Para teknokrat ini berkeliling Eropa menawarkan bumi dan kakayaan alam bangsa Indonesia yang seperti gadis perawan dan belum terjamah. Meminta para pangeran-pangeran (pemilik modal) untuk berinvestasi di Indonesia. Meraka para teknokrat memberikan keleluasaan pada para pangeran eropa untuk menjamah kekayaan alam bangsa indonesia yang masih gadis perawan, mulai dari hak pengelolaan tambang, mineral, hutan untuk dieksplotasi, dengan jaminan tidak akan diganggu oleh masyarakat, karena ada aparat keamanan yang akan selalu siaga menjaga kepentingan-kepentingan asing di Indonesia.

Adanya jaminan keamanan dirasa tidaklah cukup, para teknokrat orde baru ini memberikan insentif yang menggiurkan bagi investor untuk berinvestasi di Indonesia; insentif ini akan memberikan keuntungan lebih dibanding kalau mereka (pangeran), berinvestasi di negeri asalnya, insentif yang didapat seperti; Pembebasan pajak terhadap keuntungan perusahaan sampai enam tahun bagi proyek-proyek yang diutamakan, dan dapat diperpanjang oleh pemerintah; Pembebasan pajak deviden pada tahun yang sama; pembebasan dari pajak material modal pada saat mulai investasi modal asing; Pembebasan dari bea masuk import untuk peralatan mesim, alat-alat dan kebutuhan awal pabrik; Pembebasan dari pajak harta benda; Hak mentransfer keuntungan yang sedang berlangsung dalam mata uang asal (Mas’oed, 1989).
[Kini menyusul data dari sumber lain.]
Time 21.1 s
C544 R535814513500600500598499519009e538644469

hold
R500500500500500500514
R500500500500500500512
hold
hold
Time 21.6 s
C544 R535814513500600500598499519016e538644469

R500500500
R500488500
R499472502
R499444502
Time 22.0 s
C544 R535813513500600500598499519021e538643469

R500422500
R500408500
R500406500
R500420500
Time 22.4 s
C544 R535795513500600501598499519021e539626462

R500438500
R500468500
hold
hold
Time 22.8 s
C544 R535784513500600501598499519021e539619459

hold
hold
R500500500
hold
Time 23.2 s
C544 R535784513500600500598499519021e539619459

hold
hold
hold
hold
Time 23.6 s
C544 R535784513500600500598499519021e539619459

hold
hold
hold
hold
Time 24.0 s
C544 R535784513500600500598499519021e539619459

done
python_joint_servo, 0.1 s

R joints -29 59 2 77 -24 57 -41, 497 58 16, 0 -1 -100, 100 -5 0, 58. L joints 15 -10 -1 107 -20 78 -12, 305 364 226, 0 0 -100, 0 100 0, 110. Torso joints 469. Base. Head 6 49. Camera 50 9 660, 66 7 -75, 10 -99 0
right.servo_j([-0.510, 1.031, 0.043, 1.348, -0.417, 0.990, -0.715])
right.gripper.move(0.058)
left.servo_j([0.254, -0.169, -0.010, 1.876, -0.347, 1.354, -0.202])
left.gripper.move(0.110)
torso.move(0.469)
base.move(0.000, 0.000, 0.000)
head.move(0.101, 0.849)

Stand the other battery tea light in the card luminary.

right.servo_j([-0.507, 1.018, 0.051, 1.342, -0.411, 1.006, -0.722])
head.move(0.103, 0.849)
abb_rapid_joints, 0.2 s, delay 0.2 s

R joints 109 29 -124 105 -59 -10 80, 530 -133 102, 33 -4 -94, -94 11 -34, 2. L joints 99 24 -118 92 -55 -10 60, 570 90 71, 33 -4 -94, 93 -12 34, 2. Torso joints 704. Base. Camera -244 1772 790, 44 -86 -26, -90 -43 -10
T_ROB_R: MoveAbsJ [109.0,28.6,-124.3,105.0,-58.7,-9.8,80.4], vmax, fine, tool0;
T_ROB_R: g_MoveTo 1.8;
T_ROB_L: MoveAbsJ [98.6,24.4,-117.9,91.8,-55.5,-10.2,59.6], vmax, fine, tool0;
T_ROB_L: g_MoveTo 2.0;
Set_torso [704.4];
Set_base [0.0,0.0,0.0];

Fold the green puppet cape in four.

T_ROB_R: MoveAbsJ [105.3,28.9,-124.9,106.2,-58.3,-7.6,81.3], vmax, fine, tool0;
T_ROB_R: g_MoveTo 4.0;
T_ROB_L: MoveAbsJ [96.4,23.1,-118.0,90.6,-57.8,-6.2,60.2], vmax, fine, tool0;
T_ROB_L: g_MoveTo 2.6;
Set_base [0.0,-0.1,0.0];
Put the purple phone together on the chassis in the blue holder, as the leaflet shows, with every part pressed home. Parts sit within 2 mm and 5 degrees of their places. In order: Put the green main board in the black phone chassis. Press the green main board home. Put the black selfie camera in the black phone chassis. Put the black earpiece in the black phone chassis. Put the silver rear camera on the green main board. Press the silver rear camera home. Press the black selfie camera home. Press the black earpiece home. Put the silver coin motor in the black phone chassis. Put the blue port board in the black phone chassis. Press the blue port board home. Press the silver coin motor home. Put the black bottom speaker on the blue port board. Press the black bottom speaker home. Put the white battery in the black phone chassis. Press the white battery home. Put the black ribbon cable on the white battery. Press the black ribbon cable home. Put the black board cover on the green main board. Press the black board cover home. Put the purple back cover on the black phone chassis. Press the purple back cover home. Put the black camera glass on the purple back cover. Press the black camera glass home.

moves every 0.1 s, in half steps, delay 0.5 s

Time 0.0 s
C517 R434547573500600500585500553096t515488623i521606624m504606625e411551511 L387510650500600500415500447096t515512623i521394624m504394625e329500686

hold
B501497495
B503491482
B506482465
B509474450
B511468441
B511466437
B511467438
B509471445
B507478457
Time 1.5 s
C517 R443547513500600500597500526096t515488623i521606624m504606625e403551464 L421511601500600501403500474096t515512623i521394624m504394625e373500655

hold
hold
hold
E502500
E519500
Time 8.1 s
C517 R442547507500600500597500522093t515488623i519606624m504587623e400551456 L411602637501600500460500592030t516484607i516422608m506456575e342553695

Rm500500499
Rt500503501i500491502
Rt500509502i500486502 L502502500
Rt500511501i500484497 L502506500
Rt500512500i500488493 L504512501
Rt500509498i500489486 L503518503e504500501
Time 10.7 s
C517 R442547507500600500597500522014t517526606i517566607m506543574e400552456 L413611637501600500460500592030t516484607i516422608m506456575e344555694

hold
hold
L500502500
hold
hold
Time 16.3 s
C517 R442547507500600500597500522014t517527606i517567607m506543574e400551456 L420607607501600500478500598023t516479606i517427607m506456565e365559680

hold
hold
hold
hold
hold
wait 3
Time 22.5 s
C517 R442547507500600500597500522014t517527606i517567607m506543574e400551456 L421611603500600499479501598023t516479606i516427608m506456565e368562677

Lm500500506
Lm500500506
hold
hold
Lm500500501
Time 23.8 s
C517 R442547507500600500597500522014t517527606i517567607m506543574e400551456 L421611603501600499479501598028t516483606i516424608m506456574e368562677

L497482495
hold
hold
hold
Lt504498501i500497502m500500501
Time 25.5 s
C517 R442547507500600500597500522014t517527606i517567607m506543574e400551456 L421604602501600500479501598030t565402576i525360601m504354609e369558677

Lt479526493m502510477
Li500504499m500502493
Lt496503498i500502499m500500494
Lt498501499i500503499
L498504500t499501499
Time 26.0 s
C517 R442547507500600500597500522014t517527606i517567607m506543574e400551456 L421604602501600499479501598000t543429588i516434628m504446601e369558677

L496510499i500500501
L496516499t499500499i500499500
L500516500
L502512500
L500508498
Insentif dan jaminan keamanan dari penguasa, menjadikan para investor asing leluasa untuk menjamah dan menguras habis kekayaan alam yang terkandung dari bumi pertiwi, hutan yang masih perawan menjadi gundul, gugusan pengunungan yang elok nan indah menjadi dataran yang gersang, mineral yang berada berada didalam bumi disedot, menjadi lorong-lorong yang gelap.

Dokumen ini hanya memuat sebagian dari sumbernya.